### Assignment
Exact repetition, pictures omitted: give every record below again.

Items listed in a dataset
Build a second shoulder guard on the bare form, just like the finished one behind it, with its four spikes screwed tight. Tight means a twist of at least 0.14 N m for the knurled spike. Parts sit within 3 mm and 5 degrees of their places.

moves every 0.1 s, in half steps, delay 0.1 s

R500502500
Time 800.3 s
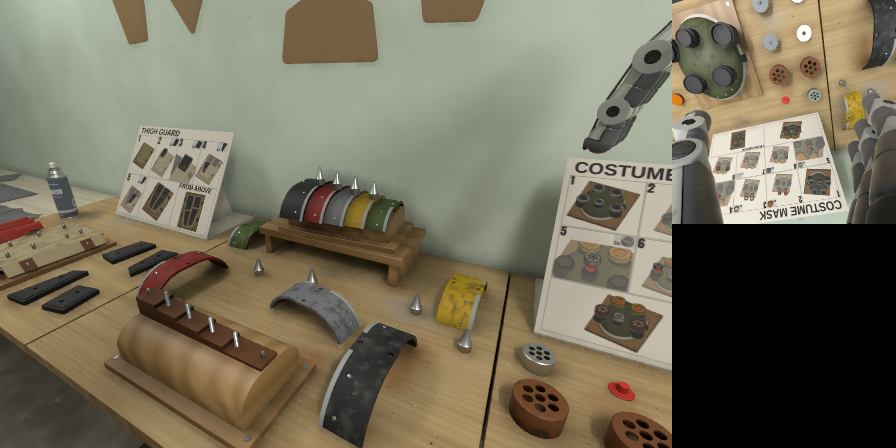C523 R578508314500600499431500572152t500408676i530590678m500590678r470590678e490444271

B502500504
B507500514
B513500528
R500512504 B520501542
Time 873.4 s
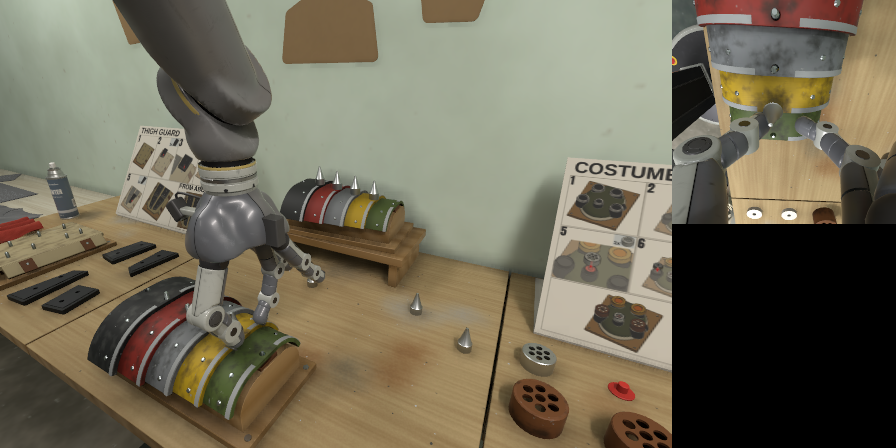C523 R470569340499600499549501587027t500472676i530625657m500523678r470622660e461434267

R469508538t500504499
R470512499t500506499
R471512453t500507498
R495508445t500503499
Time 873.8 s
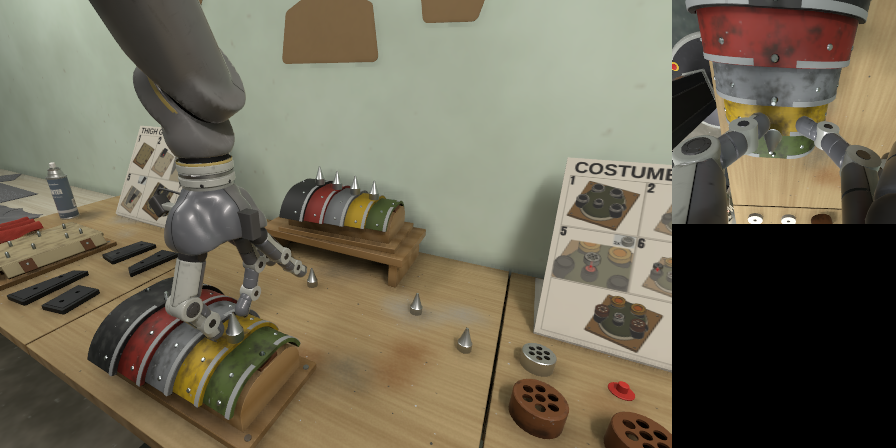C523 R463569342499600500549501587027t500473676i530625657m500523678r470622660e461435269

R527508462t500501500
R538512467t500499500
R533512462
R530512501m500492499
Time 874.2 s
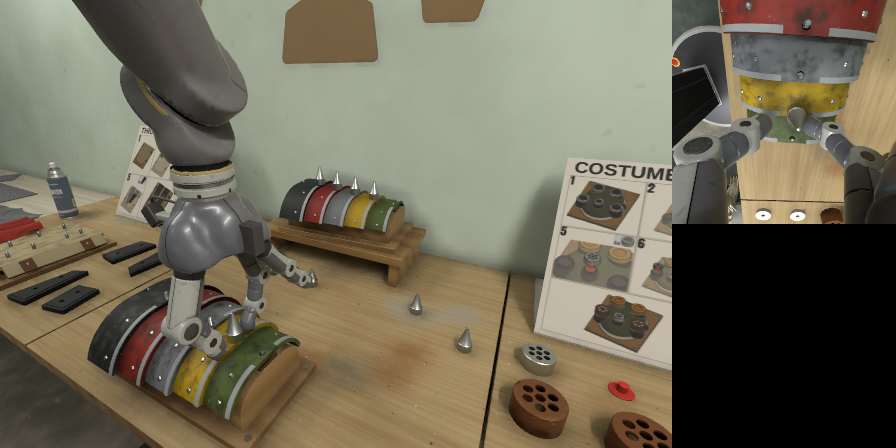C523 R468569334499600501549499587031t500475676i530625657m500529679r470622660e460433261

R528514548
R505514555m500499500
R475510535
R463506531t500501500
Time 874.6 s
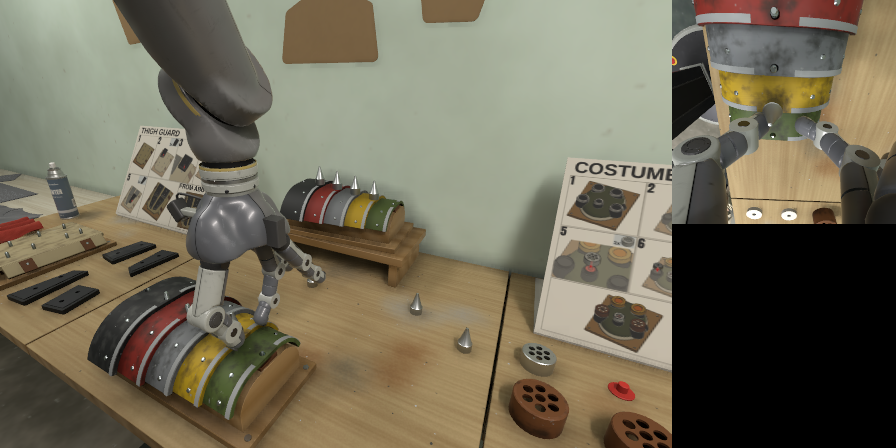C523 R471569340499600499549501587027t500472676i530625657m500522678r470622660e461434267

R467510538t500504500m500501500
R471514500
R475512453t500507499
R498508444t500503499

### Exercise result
Build a second shoulder guard on the bare form, just like the finished one behind it, with its four spikes screwed tight. Tight means a twist of at least 0.14 N m for the knurled spike. Parts sit within 3 mm and 5 degrees of their places.

moves every 0.1 s, in half steps, delay 0.1 s

R500502500
Time 800.3 s
C523 R578508314500600499431500572152t500408676i530590678m500590678r470590678e490444271

B502500504
B507500514
B513500528
R500512504 B520501542
Time 873.4 s
C523 R470569340499600499549501587027t500472676i530625657m500523678r470622660e461434267

R469508538t500504499
R470512499t500506499
R471512453t500507498
R495508445t500503499
Time 873.8 s
C523 R463569342499600500549501587027t500473676i530625657m500523678r470622660e461435269

R527508462t500501500
R538512467t500499500
R533512462
R530512501m500492499
Time 874.2 s
C523 R468569334499600501549499587031t500475676i530625657m500529679r470622660e460433261

R528514548
R505514555m500499500
R475510535
R463506531t500501500
Time 874.6 s
C523 R471569340499600499549501587027t500472676i530625657m500522678r470622660e461434267

R467510538t500504500m500501500
R471514500
R475512453t500507499
R498508444t500503499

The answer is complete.